Phone: 970-221-0438, E-mail: david@dfanning.com
Coyote's Guide to IDL Programming: http://www.dfanning.com/
Toll-Free IDL Book Orders: 1-888-461-0155
|
|
|
Re: fast array comparison [message #33150 is a reply to message #33149] |
Mon, 09 December 2002 07:48  |
Sean Raffuse
Messages: 46 Registered: July 2001
|
Member |
|
|
I apologize for my inexperience. Gusenet?
"JD Smith" <jdsmith@as.arizona.edu> wrote in message
news:pan.2002.12.09.15.25.07.822280.6387@as.arizona.edu...
> On Sun, 08 Dec 2002 18:39:23 -0700, Craig Markwardt wrote:
>
>> "Sean Raffuse" <sean@me.wustl.edu> writes:
>>> David,
>>>
>>> Thanks for this. It works almost perfectly. I am a little confused
>>> though. It seems that the indices keyword returns the indices of the
>>> requested array and not the available array.
>>
>> Greetings Sean--
>>
>> Another option is CMSET_OP from my web page. It uses the HISTOGRAM
>> technique, if the dynamic range of values is small, but graduates to a
>> different, sort/uniq-based method, if the dynamic range is large.

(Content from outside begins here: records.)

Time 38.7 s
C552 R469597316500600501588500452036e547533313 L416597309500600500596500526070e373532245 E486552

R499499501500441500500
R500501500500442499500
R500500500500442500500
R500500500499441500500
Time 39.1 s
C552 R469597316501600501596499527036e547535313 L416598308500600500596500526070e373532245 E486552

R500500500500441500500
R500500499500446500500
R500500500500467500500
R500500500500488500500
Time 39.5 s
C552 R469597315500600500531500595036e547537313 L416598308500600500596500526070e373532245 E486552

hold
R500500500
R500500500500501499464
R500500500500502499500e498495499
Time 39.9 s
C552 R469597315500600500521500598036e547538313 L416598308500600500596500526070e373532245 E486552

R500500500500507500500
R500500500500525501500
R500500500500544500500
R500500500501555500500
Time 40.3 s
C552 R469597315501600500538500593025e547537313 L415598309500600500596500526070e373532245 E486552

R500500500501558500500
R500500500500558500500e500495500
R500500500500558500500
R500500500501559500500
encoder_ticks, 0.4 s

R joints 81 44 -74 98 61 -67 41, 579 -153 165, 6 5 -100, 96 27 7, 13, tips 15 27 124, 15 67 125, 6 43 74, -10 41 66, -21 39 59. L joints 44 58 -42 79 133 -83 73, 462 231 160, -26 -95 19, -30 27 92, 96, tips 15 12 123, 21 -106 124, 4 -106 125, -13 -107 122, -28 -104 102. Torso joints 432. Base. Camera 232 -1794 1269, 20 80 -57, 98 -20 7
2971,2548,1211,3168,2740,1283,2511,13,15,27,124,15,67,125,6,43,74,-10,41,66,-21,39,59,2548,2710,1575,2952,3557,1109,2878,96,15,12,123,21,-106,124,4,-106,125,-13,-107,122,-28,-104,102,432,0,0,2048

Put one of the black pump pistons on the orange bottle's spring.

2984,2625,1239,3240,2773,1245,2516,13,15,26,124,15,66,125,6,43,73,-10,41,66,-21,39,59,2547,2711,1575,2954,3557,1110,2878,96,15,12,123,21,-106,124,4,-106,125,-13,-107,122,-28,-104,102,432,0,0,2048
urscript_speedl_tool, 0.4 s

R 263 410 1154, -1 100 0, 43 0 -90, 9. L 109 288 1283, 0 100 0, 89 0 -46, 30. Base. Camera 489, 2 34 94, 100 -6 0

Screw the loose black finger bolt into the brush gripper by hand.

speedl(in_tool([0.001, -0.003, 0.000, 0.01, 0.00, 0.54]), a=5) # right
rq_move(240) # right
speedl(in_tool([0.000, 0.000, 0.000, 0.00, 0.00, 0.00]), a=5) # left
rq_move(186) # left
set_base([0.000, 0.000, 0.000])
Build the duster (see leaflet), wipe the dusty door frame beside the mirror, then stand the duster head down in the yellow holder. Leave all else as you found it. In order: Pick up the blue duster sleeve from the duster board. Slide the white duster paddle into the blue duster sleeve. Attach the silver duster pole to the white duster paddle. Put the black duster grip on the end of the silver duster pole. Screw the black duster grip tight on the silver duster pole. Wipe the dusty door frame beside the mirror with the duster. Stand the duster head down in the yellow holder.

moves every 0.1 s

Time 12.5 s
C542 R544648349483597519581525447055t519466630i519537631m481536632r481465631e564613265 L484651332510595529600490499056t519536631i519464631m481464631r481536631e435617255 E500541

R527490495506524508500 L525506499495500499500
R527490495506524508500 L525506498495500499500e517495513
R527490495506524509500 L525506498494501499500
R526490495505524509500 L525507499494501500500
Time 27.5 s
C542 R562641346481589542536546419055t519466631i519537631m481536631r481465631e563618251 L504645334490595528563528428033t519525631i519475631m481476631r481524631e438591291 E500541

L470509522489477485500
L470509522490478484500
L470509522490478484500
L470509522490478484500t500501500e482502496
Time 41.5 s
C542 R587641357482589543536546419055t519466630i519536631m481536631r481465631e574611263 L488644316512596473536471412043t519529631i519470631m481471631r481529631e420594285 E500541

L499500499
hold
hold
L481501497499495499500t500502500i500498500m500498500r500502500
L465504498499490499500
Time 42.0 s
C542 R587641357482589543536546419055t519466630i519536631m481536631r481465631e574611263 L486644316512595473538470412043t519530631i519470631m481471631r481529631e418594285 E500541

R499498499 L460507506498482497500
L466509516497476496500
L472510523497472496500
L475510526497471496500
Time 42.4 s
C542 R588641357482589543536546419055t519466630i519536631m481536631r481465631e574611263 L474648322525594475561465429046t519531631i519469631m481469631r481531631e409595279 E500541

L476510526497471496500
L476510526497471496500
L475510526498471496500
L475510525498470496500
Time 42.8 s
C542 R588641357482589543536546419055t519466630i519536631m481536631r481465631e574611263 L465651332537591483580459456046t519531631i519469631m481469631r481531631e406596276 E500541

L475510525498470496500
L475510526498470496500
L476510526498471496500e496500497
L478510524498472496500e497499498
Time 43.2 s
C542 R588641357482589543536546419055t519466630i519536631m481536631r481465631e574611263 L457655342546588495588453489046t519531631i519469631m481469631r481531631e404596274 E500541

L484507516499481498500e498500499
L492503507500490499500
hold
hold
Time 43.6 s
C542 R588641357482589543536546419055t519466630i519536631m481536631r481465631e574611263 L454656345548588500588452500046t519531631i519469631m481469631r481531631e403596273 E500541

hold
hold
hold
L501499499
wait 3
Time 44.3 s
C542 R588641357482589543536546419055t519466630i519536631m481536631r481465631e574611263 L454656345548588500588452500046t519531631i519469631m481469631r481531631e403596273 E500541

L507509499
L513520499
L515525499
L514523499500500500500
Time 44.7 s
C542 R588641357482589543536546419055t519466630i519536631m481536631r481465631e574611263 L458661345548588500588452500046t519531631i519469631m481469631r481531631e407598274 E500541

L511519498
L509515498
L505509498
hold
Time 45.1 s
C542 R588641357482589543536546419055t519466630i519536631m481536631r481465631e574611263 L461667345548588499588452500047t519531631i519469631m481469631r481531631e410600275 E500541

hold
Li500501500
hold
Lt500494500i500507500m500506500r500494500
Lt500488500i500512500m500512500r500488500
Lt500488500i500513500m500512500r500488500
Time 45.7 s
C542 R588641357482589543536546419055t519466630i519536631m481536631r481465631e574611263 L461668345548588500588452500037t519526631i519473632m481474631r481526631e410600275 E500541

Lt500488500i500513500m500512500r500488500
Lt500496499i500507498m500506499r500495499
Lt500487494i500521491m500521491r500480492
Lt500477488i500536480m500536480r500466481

>> Indices can be returned using the /INDEX keyword. [ In case it isn't
>> obvious, you want to use the 'AND' operation. ]
>>
>> CMSET_OP also returns indices from the *first* array. This is not a
>> problem for your application, since you can simply swap the positions of
>> the first and second arrays in the function call.
>>
>> Yours,
>> Craig
>>
>> http://cow.physics.wisc.edu/~craigm/idl/idl.html (under Array/Set Ops)
>
> This topic was discussed ad naseum over the past couple of years, with
> the critical differences between looking for the values and looking for
> the indices of intersection pointed out. Several different methods were
> compared using HISTOGRAM, SORT, and direct array inflation. Depending on
> your problem size, one of these will be fastest. Usually. ;).
>
> Give it a search on Gusenet.
>
> JD
|
|
|
Re: fast array comparison [message #33151 is a reply to message #33150] |
Mon, 09 December 2002 07:25  |
JD Smith
Messages: 850 Registered: December 1999
|
Senior Member |
|
|
On Sun, 08 Dec 2002 18:39:23 -0700, Craig Markwardt wrote:
> "Sean Raffuse" <sean@me.wustl.edu> writes:
>> David,
>>
>> Thanks for this. It works almost perfectly. I am a little confused
>> though. It seems that the indices keyword returns the indices of the
>> requested array and not the available array.
>
> Greetings Sean--
>
> Another option is CMSET_OP from my web page. It uses the HISTOGRAM
> technique, if the dynamic range of values is small, but graduates to a
> different, sort/uniq-based method, if the dynamic range is large.
> Indices can be returned using the /INDEX keyword. [ In case it isn't
> obvious, you want to use the 'AND' operation. ]
>
> CMSET_OP also returns indices from the *first* array. This is not a
> problem for your application, since you can simply swap the positions of
> the first and second arrays in the function call.
>
> Yours,
> Craig
>
> http://cow.physics.wisc.edu/~craigm/idl/idl.html (under Array/Set Ops)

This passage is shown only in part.